O Sport Club Corinthians Paulista conquistou três títulos da Copa do Brasil, levantando a taça em 1995, 2002 e 2009. Essas conquistas o colocam entre os grandes da competição, atrás apenas de Cruzeiro (6), Grêmio (5), Flamengo e Palmeiras (4 cada). Cada título tem características marcantes que influenciaram diretamente no legado do clube.
Em 1995, o Corinthians levantou sua primeira Copa do Brasil de forma invicta, derrotando o Grêmio na final. A decisão foi equilibrada, mas a força tática da equipe se destacou, abrindo caminho para vitórias importantes.
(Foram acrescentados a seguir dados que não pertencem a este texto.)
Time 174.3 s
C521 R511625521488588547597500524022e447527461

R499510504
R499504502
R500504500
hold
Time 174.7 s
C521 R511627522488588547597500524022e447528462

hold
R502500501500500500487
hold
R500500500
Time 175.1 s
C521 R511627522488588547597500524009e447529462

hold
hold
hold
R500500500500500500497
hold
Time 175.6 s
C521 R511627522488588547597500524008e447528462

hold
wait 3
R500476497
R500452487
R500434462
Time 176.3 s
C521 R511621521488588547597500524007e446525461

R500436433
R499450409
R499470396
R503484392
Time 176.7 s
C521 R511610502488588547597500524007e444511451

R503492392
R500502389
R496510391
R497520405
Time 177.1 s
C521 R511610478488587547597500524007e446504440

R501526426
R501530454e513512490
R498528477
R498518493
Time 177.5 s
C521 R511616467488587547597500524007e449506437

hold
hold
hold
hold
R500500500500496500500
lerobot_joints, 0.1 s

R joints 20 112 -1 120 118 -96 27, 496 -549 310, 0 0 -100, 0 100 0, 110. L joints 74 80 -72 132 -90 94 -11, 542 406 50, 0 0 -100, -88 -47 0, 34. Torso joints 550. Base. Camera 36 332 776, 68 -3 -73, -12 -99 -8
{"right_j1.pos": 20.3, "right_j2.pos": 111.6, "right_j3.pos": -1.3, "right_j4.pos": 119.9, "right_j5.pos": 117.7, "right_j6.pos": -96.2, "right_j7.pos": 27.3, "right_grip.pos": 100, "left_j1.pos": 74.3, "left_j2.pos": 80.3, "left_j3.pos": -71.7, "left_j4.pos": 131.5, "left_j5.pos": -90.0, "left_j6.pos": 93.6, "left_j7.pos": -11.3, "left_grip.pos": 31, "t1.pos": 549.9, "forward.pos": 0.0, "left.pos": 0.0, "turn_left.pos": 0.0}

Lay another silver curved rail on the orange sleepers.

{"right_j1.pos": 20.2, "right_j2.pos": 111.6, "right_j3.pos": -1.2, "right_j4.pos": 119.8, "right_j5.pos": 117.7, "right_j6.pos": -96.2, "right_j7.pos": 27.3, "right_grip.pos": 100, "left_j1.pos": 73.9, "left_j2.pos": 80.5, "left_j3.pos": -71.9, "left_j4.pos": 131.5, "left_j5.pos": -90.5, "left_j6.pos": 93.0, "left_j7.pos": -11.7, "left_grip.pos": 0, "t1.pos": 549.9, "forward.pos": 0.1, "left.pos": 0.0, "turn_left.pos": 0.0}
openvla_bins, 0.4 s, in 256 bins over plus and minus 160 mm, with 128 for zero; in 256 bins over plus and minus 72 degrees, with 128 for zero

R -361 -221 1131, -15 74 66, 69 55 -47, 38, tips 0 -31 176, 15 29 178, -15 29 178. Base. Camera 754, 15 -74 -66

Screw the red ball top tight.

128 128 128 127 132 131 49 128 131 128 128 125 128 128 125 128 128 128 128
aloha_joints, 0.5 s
Essa conquista deu início à consolidação do clube também nas disputas nacionais de mata-mata
Sete anos depois, em 2002, o Corinthians chegou à final contra o modesto Brasiliense. Em duas partidas, a equipe venceu por 2 a 1 no Morumbi e empatou em Taguatinga, garantindo o bicampeonato. O título foi resultado de consistência e maturidade nas fases eliminatórias
O terceiro título veio em 2009, em jogo eletrizante contra o Internacional. Na final no Pacaembu e na volta no Beira-Rio, o Corinthians venceu com gols de Ronaldo e empate no Rio, selando a conquista em situações de pressão. Esse título marcou a redenção após descenso em 2007 e reforçou o renascimento do clube.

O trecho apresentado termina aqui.